Direkt als ich und en Raum kam meinte er, dass ich gerne meine Gedanken fließen lasse und etwas künstlerisches mache. Ich hatte noch kein Wort gesprochen außer „Hey Janesh.“
Schreiben hätte ich jetzt nicht als künstlerisch bezeichnet, beziehungsweise nicht das was ich mache. Aber ich sagte ihm, dass ich recht gerne schreibe. Er meinte das ich dem nach gehen und jeden Tag schreiben soll ohne viel nachzudenken. Einfach raus. Und das mache ich hier.

Ist es wirklich meine Passion?

Ich habe dann ich alles Revue passieren lassen, ob sich das „schreiben“ in meine Leben wiederfindet. Vielleicht suche ich gerade auch einfach nur nach Zeichen und es nicht das richtige, aber den Versuch zu wagen …. Das ist es Wert.
Als ich klein war habe ich quasi Notizbücher gesammelt. Habe Tagebücher geschrieben, aber schnell wieder aufgehört, gelangweilt von meinem eigenen Leben. Zu wenig crazy Stuff spielte sich ab.
Ich fing dann irgendwann an Kurzgeschichten zu schreiben.
Als ich letztens nach ein paar Jahren mal wieder ein Back up auf meinem Ipgone gemacht habe, hatte ich Notizen in meinem Handy von eine Kurzgeschichte über Liebe. Die Kurzgeschichte hatte ich vor drei Jahren geschrieben. Meine Güte, ein Backup war echt an der Zeit.
Ich war so gerührt von der Kurzgeschichte.

Ich hatte über ein Jahr hinweg mehrere Notizen über diese Geschichte gemacht. Habe sie weiter gesponnen und viel aus meinem Leben mit rein gebracht.
Und die Story war gar nicht mal so schlecht. 

Also spinnt sich hier vielleicht ein Pfaden durch meine Leben?

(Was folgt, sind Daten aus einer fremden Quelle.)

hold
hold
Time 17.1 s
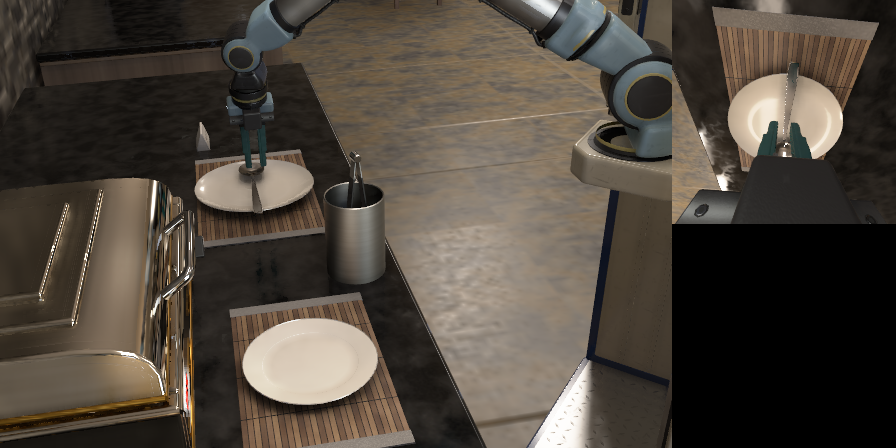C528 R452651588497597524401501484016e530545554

Ich fühle mich wohl damit zu schreiben. Und nachdem ich einen Blogpost für euch geschrieben habe, habe ich mehr Energie als vorher.

Ich weiß noch wie aufgeregt ich darüber war, einen Blog zu starten. Den Blog hatte ich aber erst angefangen, als ich merket, dass auf Instagram meine Texte zu lang werden.

Also wie findet man seine Passion?

Mit Gefühl.
Schon wie das Wort Passion=Leidenschaft sagt.
Das was du machst, solltest du mit Leidenschaft machen. Wenn du dich jeden Tag darauf freust, wenn du am liebsten jetzt anfangen willst und nicht erst morgen, wenn es dir Energie gibt, wenn du dich ohne nicht vollständig fühlst.
Dann ist es Leidenschaft. 

Sei mutig und ehrlich 

Sei mutig und gehe dem nach. Du musst es jetzt nicht direkt als Beruf machen, aber es sollte einen Platz haben in deinem Leben. Höre auf dein Gefühl.

Und vor allem verurteile dich nicht dafür. Es gibt in JEDEM Bereich jemanden, der es mit Leidenschaft macht. Im Bereich Essen, Kochen, Putzen, Sport, Technik uvm.

In der Grundschule hatten wir einen Busfahrer der war sooo cool! Jeden Tag ein Lächeln auf den Lippen. Er begrüßte die Mehrheit der Schüler mit Namen- egal wie voll der Bus war.
Er liebte seinen Job! Und wir liebten ihn, weil er so viel Leidenschaft ausstrahlte.
Auch das Lehrersein. Es gibt einfach Lehrer die sind klasse und das sind meistens die Lehrer, die ihren Job lieben.

Gib deiner Passion einen Platz in deinem Leben. Jeden Tag.

Was kannst du tun?

Schreibe dir auf, was du mit Leidenschaft machst. Worauf freust du dich jeden Tag? Welche Themen interessieren dich?
Richtige deine Sinne darauf und mache es dir als Mission, herauszufinden was du mit Leidenschaft machst und zwar ganz automatisch.